For an ugly second, she was back on McLintock farm. “I’ve begun to ask that, myself. I always asked that. I…ignored it.” Dominia frowned at her hands, at her hungry stomach. Soon she needed to eat, and she regretted letting the dog get dibs on the businessman. “You have to ignore things to survive sometimes.”
“When your nervous system tells you a situation is bad, you should listen.”
“Of course, but what’s a kid supposed to do?”
Miki’s lips twisted in the shred of a sympathetic frown as her face lowered to her instrument. “That is the tragic part about this. Things would be different if martyrs were not so convinced of their own righteous nature. But your Father is good with children. Give him an infant, and blue will be red in a few centuries.”
Too true. The martyr rested her face against the cool wood of the door and listened to the instrument, let it quiver into her while she said, “I wanted to protest. I did, often, but I was afraid to take action.”
“What changed? Why have you taken action now? Not because some rat came to you. Not because your wife died.”
“But it was Cassandra.
Cassandra changed me.” In the back of Dominia’s head, she saw her, pale at the table, the adult version of the girl that the General had once been. So reluctant—so terrified—to exchange humanity for immortality. Every bite of food Cassandra consumed for the next six months were for her child; after the birth, they were for Dominia. Now, Dominia regretted that fact more than any. “She never let anyone make her forget that what she did was wrong. That shame kept her human, but it also kept her apart from us. It kept her so unhappy.”
“Better to be unhappy and repentant than an ignorant sinner,” said Miki. Dominia laughed.
“You believe in sin?”
“I might not worship your Father, but I’m a very religious person.”
“Ishtar, the Lady?” At Dominia’s question, the human’s dark eyes fluttered in surprise.
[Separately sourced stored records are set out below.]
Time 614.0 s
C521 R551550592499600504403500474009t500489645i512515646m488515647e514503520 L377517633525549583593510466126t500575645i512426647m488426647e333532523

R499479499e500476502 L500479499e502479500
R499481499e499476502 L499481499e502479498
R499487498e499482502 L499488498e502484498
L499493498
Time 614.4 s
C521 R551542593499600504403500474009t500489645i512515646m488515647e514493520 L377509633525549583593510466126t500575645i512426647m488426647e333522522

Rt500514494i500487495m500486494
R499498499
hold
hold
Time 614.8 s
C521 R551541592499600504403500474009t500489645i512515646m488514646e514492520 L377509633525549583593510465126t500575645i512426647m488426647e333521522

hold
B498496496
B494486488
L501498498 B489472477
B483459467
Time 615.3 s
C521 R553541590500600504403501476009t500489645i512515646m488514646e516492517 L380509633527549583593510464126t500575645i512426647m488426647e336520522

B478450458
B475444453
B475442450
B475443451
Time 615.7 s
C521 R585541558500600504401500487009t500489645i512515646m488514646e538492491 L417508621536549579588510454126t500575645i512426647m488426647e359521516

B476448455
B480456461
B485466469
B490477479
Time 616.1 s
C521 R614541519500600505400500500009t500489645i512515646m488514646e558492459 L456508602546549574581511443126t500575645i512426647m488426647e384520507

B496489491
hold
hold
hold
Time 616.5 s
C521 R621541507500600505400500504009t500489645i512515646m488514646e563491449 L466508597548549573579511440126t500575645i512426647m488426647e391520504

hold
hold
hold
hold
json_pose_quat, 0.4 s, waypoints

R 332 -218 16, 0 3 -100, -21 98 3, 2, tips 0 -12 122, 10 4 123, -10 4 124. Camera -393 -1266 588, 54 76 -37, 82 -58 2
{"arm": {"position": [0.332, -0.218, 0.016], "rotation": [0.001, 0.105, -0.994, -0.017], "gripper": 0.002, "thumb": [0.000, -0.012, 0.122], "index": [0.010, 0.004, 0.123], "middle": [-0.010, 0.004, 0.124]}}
The General smiled. “I’m not concerned anymore with the illegality of— It’s just a word.”
“Nothing is ‘just’ a word. Nothing is a word. Words have power; words bind, conceal, illuminate, and curse. So, too, can they free. The Lady is older than the word that is Her name; older than the word ‘Lady,’ older than the concept of ‘man’ and ‘woman.’ Older than the world.”
Over the plucking of the shamisen, against the closed lids of her eyes, great imaginings of near-psychedelic variety played out against the warm madder backdrop—some formless Lady with the world in her arms. Miki went on. “The world has been created many times over: so believe the Lady’s priestesses, those in the marketplace who have been initiated into its higher echelons of truth. But we are not the only ones who believe that. Many religions—all of them, if you pay attention—say the world has been created again and again. All of this has happened again and again.”
“That’s a depressing thought.”
“Then let that be motivation to live a pure life. That way, you can minimize the amount of pain you endure for eternity.” While Miki chuckled cheerlessly, the shamisen carried Dominia away with the sound of the human’s low voice. “The Lady is the one who creates the world each time it is destroyed. She was not present in the universe when it first began. Rather, She was created by the first destruction.”